L’élève de philo qui ne démord pas de lire Lyonel et Évelyne Trouillot découvre Jocelyne Trouillot en train de signer des livres. Elle réalise soudain que l’écriture est dans la nature des Trouillot. « Qu’est-ce qu’elle dit ? », demande Évelyne, la main en cornet. « L’écriture est dans la nature des Trouillot », reprend l’adolescente. L’auteure de livres jeunesse, fait comprendre à l’élève qu’il n’y a pas une gêne de l’écriture chez quiconque. Les Trouillot cultivent cet art. Elle voudrait bien planter une graine dans le terreau de la littérature. Pour le moment, elle aime bien s’adonner à la lecture.

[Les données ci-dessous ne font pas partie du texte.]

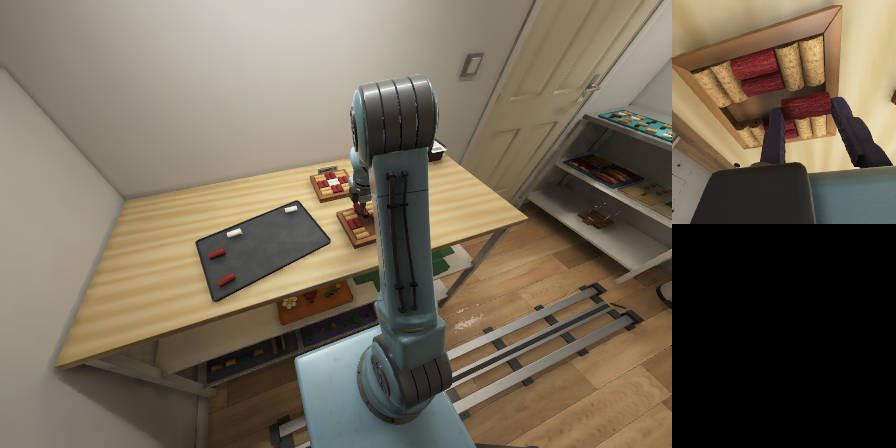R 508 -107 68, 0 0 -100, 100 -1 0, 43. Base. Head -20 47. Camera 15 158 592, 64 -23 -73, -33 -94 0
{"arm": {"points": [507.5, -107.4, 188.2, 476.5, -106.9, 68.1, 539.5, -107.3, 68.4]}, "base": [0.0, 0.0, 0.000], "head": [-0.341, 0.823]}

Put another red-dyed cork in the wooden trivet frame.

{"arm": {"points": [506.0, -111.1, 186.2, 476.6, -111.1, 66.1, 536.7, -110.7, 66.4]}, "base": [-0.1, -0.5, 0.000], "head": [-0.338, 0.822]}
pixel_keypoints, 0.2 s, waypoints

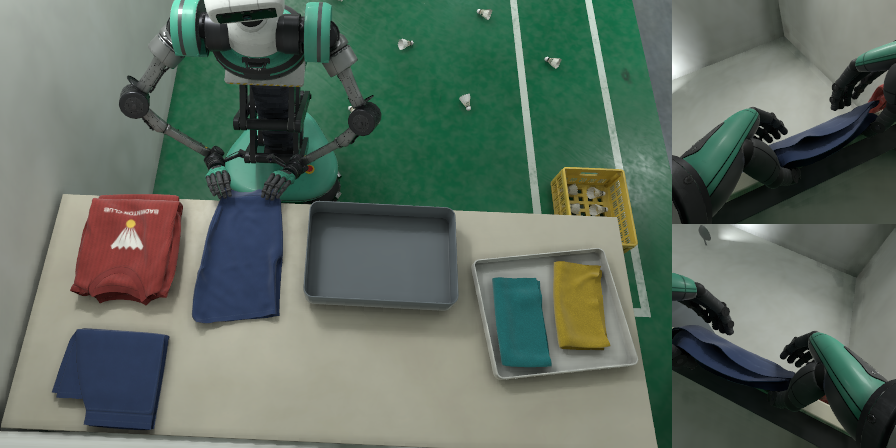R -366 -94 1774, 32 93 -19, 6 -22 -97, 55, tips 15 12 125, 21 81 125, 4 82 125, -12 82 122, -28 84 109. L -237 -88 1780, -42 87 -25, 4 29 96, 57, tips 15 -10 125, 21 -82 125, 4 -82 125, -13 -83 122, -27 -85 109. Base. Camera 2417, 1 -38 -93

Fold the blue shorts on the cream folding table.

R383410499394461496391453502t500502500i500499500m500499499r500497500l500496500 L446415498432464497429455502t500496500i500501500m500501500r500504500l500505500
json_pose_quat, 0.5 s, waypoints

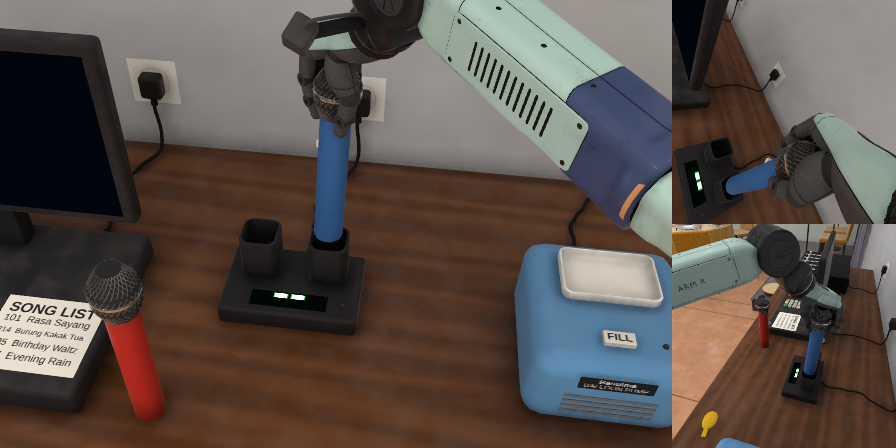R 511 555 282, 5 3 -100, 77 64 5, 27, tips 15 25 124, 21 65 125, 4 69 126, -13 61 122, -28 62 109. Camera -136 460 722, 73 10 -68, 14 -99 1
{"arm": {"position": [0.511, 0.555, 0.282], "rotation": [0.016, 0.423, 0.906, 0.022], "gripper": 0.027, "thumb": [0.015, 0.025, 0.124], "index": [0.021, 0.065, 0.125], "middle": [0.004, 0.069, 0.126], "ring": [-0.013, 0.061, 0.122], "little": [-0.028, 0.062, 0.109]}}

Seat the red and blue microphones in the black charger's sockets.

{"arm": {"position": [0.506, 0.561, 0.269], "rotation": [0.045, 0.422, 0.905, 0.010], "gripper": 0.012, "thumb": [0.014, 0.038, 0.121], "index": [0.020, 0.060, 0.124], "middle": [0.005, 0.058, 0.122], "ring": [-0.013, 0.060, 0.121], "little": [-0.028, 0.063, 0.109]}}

L’autobus qui a amené une cinquantaine d’élèves du collège Côte-Plage doit partir. Un va-et-vient bigarré d’uniformes se fait sur la vaste cour longée des deux côtés par des tentes. Les camarades de Gaïna viennent la chercher. Celle-ci leur dit résolument qu’elle doit rencontrer l’écrivain à l’honneur. On l’emmène. Elle découvre Gary Victor assis sur un fauteuil, la tête penchée en avant, signant un livre. Des lecteurs, en rang, livres en main, attendent l’autographe de l’auteur.

Quand on dit à Gary Victor que cette adolescente l’a cherché, il lui fait une place dans le canapé où sont assises d’autres personnes. Gaïna saisit l’occasion et se glisse très facilement dans la peau d’une journaliste. Elle pose des questions et l’auteur se prête à ce jeu.

Pour Mégaïna Monval, c’est le plus beau jour de sa vie. À 17 ans, elle a rencontré et interviewé un auteur qu’elle aime et qui est très médiatisé dans son pays.